Please join us for a virtual lecture this Sunday afternoon 3/14/21, pi day, at 3:14 PM for a lecture about navigating Federal Drug Administration regulations during the pandemic.

Dr. Alexei Mlodinow will provide an overview of FDA medical device regulation using topical and specific experiences as examples. Alexei’s first company, SIA, currently has one FDA-cleared, CE-marked, bioabsorbable implant, for which it also has an NIH grant for a pivotal study of breast reconstruction under FDA oversight. He will review the commonly-misunderstood US FDA Class II and Class III device pathways that applied to SIA’s first clearance and ongoing clinical trial, respectively. He will also touch upon the basic elements of biocompatibility that need to be proven to get a device approved, and the difference between leveraging pre-existing vs novel polymers in device development. Alexei’s second company, RapidRona, took advantage of excess capacity in US CLIA labs and attaining an Emergency Use Authorization (EUA) to deliver the first at-home sample collection kit for COVID testing with a guaranteed 48-hour turnaround. They are one of the only companies offering the gold standard RT-PCR entirely from the comfort of your home, and have quicky scaled daily capacity to levels amongst those of well-established companies. He will review the different types of COVID tests and how they work, as well as describe the FDA EUA regulatory pathway.

Please use the form below to register for the event. On the evening of Saturday the 13th and just prior to the presentation, you will receive an email with the Zoom link for this event at the email address you provide below. We look forward to your attendance and to your questions.

This is a virtual event that will be conducted via Zoom. Please visit https://www.zoom.us to make sure you have installed the Zoom application prior to the event. 

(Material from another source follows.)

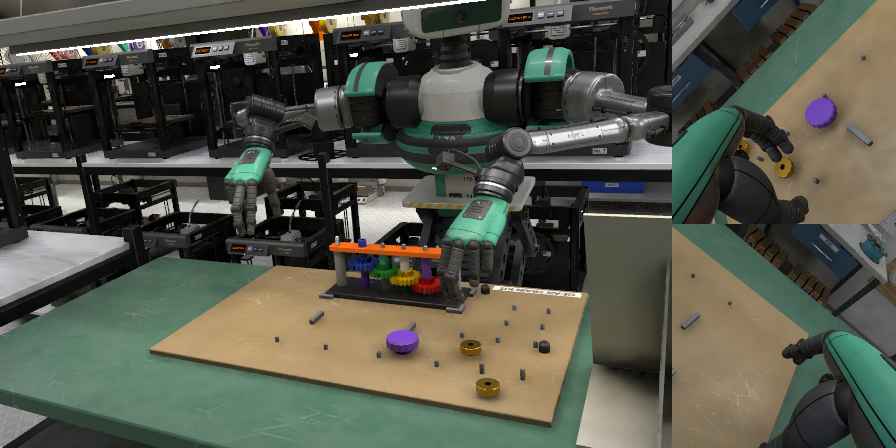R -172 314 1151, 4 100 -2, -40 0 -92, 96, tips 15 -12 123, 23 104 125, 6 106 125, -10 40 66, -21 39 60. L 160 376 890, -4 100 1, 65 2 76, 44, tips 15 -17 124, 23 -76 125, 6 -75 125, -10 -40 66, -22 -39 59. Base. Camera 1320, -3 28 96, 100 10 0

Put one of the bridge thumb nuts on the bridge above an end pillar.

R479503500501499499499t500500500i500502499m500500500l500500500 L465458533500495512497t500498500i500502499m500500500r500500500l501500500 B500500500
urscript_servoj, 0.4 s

Date and Time: Sunday March 14, 2021 at 3:14 PM
LocationZoom
Cost: Free

Dr. Alexei Mlodinow co-founded SIA (Surgical Innovation Associates), an academic spin-out focusing on bioabsorbable devices for plastic/reconstructive surgery, whilst studying in the joint MD/MBA program at Northwestern. SIA currently has one FDA-cleared, CE-marked, commercial implant, for which it also has a $2M NIH grant for a pivotal study of breast reconstruction under FDA oversight. The company has raised ~$8.5M in equity capital, and has multiple pipeline products

in development. In 2020, Alexei co-founded RapidRona, taking advantage of excess capacity in US CLIA labs and attaining an EUA to deliver the first at-home sample collection kit for PCR testing with a guaranteed 48-hour turnaround. In addition to his entrepreneurial work, he has authored over 20 peer-reviewed publications and book chapters, and he regularly lectures on both science and entrepreneurship at national and international meetings. He is listed as inventor on over 10 issued and pending patents for both SIA products and other technology; and he serves as board advisor to several start-ups focused on nanotechnology, medical robotics, tissue engineering, and structural heart disease. Alexei was named one of Forbes’ “30 under 30” in 2018 and Crain’s “20 in their 20s” in 2019.